In vSAN the smallest number of Fault Domains is 3 and this config will protect against a single FD failure. To protect against two FD failures using MIRROR, we will need 2n+1=5 Fault Domains, for 3 failures protection with MIRROR we will need 7 FDs.

It is best practise to place the same number of hosts into every FD.

FDs are configured per vSAN cluster.

Example 1

Here is a simple example. Imagine we have 5 racks and 10 ESXi hosts. We could place two ESXi per rack and this way we could have 5 Fault Domains.

Blue VMDK uses SPBM Policy FTT=2 mirror and its components are placed among 5 FDs (3x VMDK + 2x witness). Green VMDK uses FTT=1 mirror so it requires less FD than available and won’t occupy all the racks, it will use only 3. Pink VMDK uses FTT-1 RAID-5 (3x data+1x parity) and for that only 4 FDs are needed.

vSAN distributes components automaticaly, so the concept of FD might be a way to influence where the components are placed.

In this example quite by accident, the FD4 got only components of the blue VMDK. Even if green and pink VMDKs are protected against a single rack failure, failure of FD4 will not affect them at all.

Example 2

Here is another example. The smallest number of FDs is 3, so let’s imagine that this time we have 3 racks and 6 ESXi hosts. We could have two hosts per rack. FD=3 is a protection against a single rack failure. Any of the racks can fail and we will still have enough components for our objects to function. Remember, that we need to fix the issue of the faulty rack sooner or later because otherwise vSAN will not be able to rebuild a missing fault domain.

With 3 racks we could use FTT=1 mirror policy. Components are spread equally among FDs. There is no “witness” rack, witness metadata for every object can be on the same or different rack than other objects.

Example 3

With 3 racks we could potentially use FTT=2 policy with RAID-6 (4x data + 2 x parity per data block, please note that there is no ‘parity’ component, it is here just for simplification) and with minimum of 6 hosts still be able to protect the cluster against a rack failure. It is a little bit tricky. Imagine we still have those 6 hosts from Example 2 and this time every host is a FD. The loss of a single rack equals 2 host failures and this is the max RAID-6 can protect us against.

Example 4

It would be great if we could build an environment that consists of a minimum of 2 racks that survives a failure of a single rack. But this is not possible, such an approach would require some kind of an arbiter to protect against a split brain scenario.

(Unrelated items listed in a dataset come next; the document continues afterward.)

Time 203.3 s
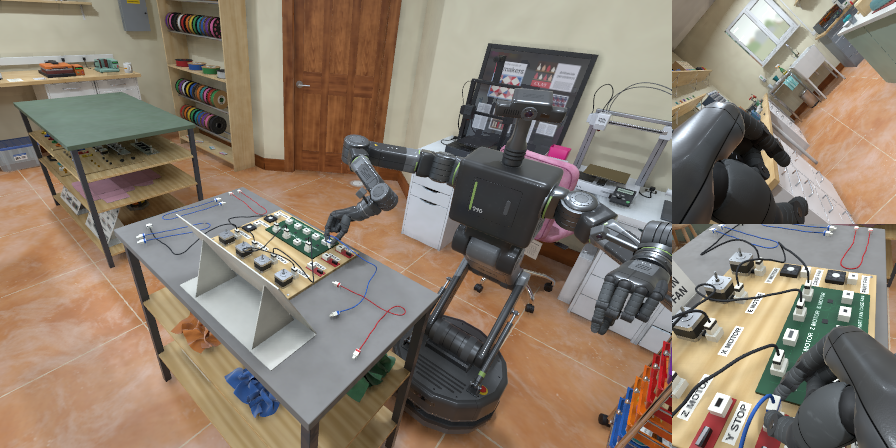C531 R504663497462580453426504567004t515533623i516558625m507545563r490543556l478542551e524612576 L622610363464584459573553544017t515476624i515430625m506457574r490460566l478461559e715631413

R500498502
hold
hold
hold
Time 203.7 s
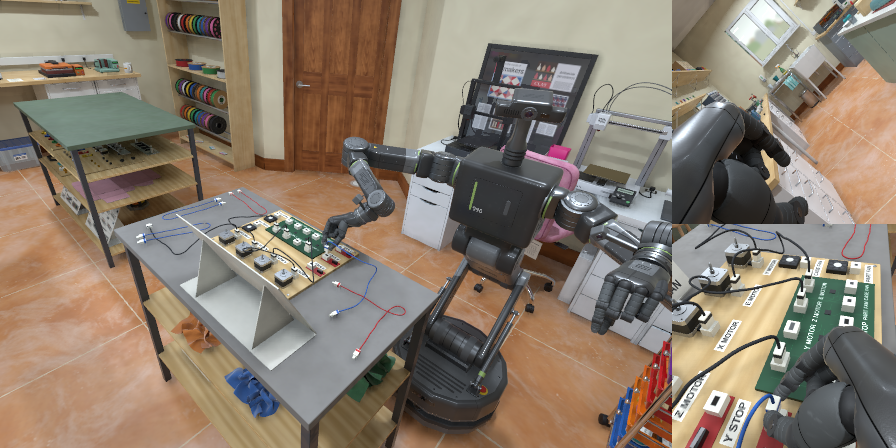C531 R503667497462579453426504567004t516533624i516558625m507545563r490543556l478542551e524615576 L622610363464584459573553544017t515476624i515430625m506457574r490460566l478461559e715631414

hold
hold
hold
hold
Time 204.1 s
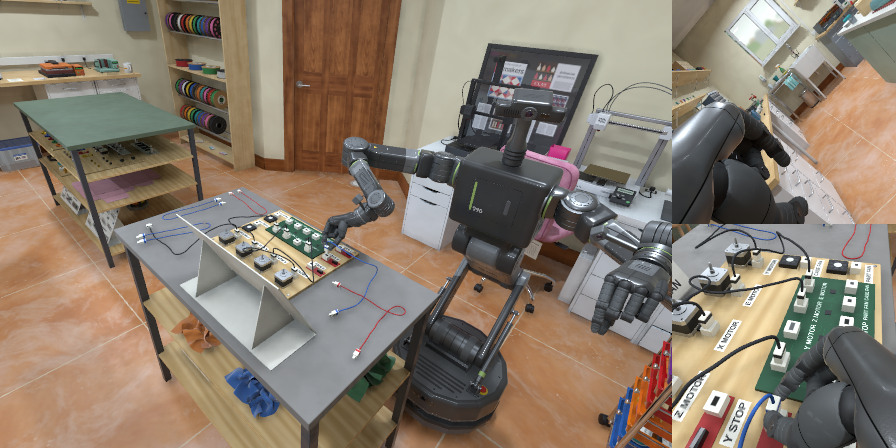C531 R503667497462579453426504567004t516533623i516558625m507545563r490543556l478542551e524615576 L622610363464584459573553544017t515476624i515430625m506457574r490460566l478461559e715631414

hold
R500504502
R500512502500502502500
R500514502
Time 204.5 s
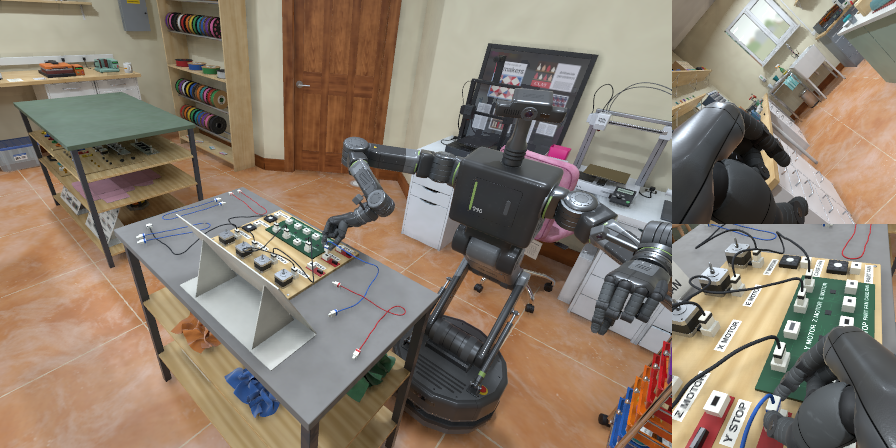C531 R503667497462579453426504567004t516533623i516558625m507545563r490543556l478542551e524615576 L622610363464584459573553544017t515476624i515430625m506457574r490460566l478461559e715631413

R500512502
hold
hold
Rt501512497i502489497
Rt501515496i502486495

But there IS a way to do this using 2 racks, assuming witness host is our arbiter and it is hosted somewhere outside or on a standalone tower host that does not require a third rack ;-).

Yes, we can use Stretched Cluster concept to introduce a protection against single rack failure in the following way:

  • FD1 – Preferred Site (Rack 1)
  • FD2 – Secondary Site (Rack 2)
  • FD3 – Witness Site (outside, hosted or Rack 3)

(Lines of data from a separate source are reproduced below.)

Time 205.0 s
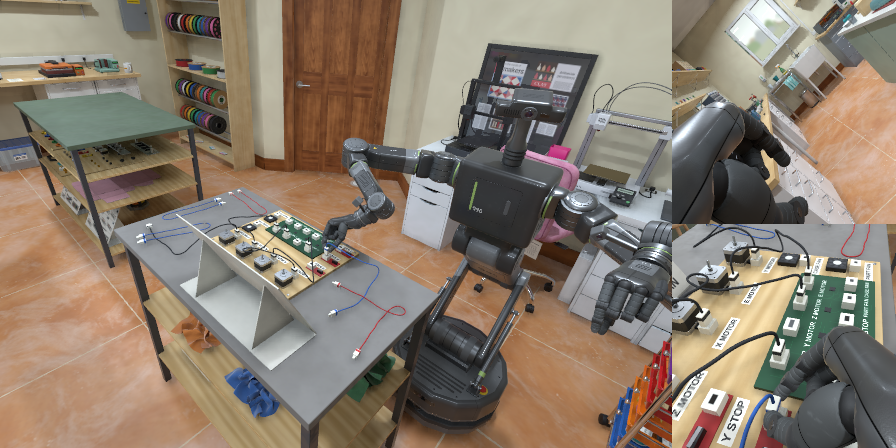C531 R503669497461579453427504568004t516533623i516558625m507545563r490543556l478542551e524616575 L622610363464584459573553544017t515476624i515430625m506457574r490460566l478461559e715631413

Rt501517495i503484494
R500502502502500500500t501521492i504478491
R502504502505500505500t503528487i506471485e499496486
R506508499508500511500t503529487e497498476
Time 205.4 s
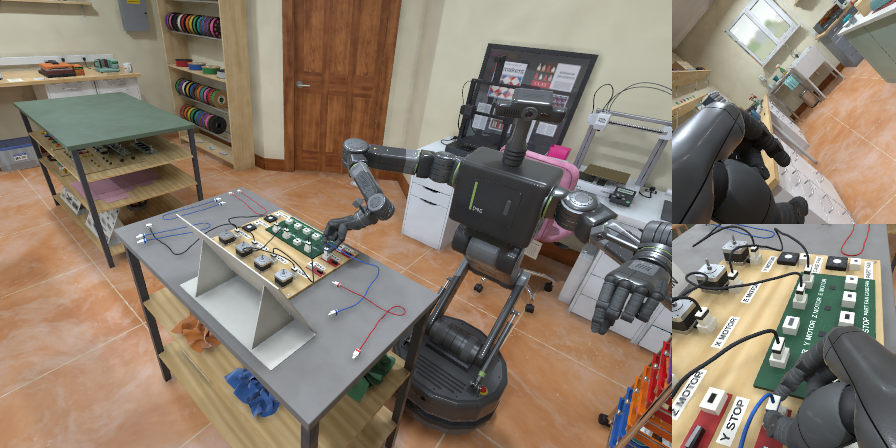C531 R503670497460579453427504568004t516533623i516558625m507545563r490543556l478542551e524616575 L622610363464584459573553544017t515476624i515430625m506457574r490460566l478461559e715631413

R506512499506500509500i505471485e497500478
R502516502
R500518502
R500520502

In this case vSAN will think Rack 1 is for example a Preferred Site and Rack 2 is a Secondary Site and will use Primary Failures To Tolerate of 1 to mirror components between those „sites”. Racks may stand next to each other or they may be placed in different buildings (5ms of RTT is required). We could even use Secondary Failures to Tolerate to further protect our objects also inside a rack if we have enough hosts to do so.

In case of a Stretched Cluster we need a Witess hosts to protect the cluster against a split brain. Witness can be hosted in another rack or in another data center. Everywhere accept for Rack 1 and Rack 2.

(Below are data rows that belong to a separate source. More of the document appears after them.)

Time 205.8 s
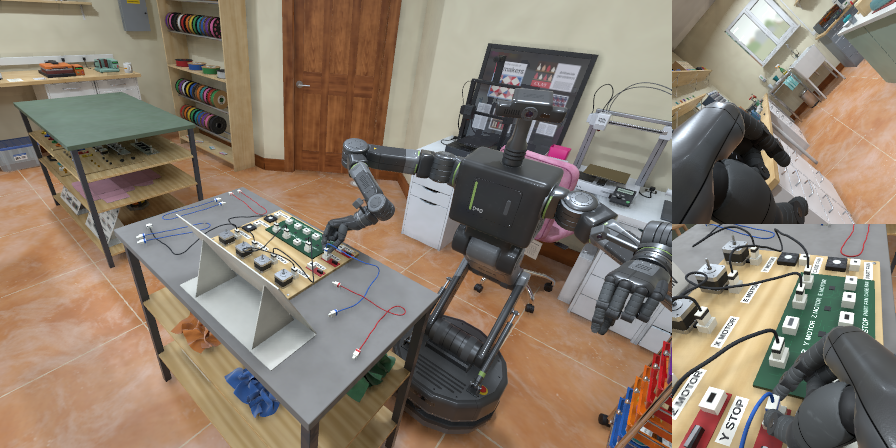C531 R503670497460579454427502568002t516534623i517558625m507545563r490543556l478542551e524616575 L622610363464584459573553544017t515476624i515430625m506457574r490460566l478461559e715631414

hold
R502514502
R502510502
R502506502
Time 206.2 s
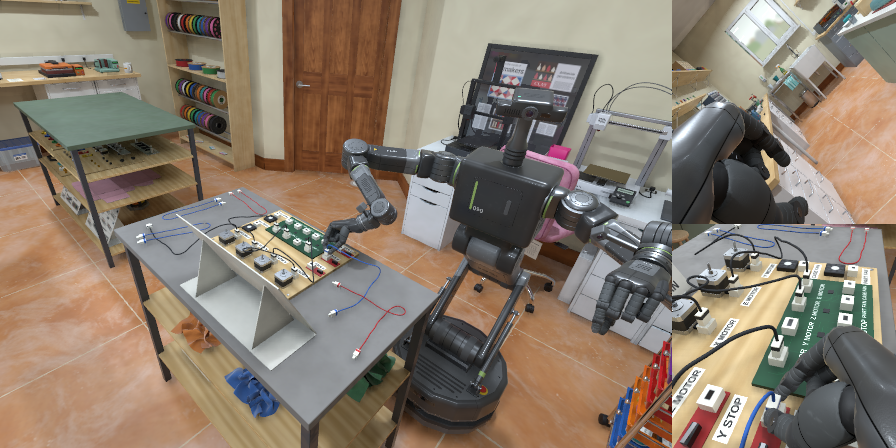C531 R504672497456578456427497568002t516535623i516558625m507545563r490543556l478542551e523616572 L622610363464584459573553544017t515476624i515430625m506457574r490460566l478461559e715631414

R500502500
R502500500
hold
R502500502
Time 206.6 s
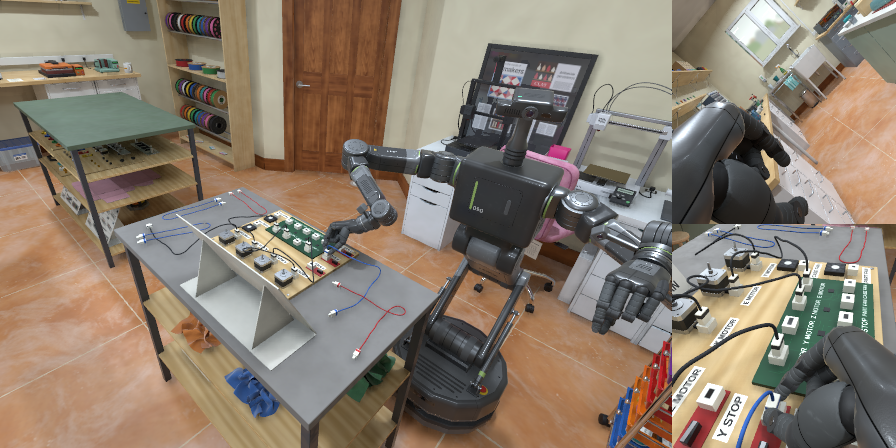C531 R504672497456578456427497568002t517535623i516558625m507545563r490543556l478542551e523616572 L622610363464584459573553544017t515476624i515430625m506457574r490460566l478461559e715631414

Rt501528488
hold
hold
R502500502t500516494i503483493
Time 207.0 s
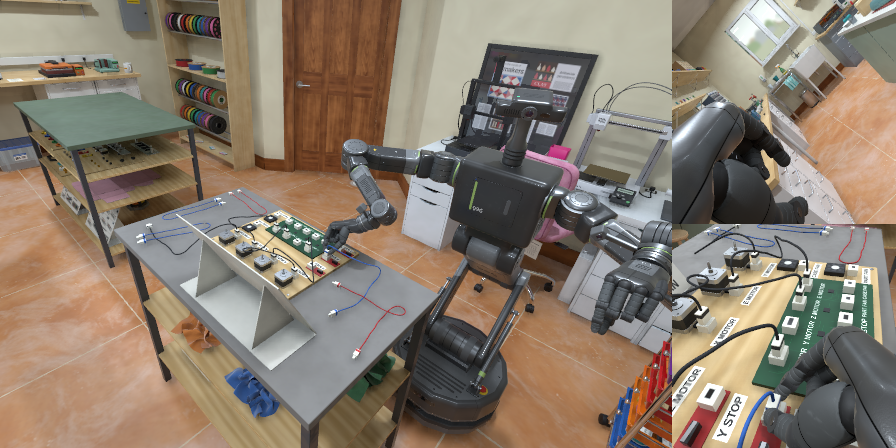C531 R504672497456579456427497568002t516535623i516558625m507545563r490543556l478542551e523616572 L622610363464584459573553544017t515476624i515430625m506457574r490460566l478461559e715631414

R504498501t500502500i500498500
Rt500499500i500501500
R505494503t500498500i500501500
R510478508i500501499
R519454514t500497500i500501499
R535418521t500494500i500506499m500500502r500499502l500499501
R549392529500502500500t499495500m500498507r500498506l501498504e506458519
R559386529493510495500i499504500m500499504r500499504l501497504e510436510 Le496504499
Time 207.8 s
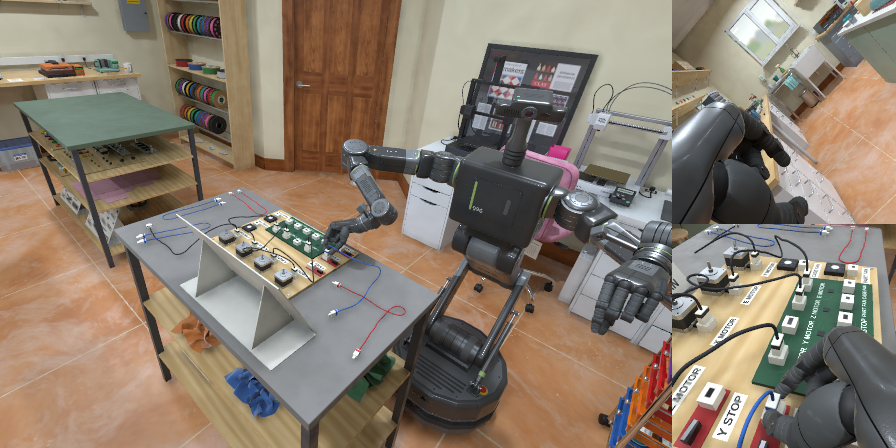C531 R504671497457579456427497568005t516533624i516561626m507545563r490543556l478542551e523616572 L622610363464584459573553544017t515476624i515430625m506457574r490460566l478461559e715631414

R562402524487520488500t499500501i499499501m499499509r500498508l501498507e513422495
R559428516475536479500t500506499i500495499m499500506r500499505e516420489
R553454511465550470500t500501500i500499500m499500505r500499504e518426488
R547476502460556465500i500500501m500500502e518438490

Change Witness when a host is disconnected

Recently I got a question about this particular case described in Stretched Cluster Desing Considerations :

When a host is disconnected or not responding, you cannot add or remove the witness host. This limitation ensures that vSAN collects enough information from all hosts before initiating reconfiguration operations.

It seems to be true and valid for vSAN 6.7. Is it a problem that we cannot change witness in this type of a corner case?

It would be a problem if we were not able to change witness when a host is in maintenance mode meaning that it would not be possible to replace a witness during an upgrade or a planned reboot. But we CAN change a witness in such a situation.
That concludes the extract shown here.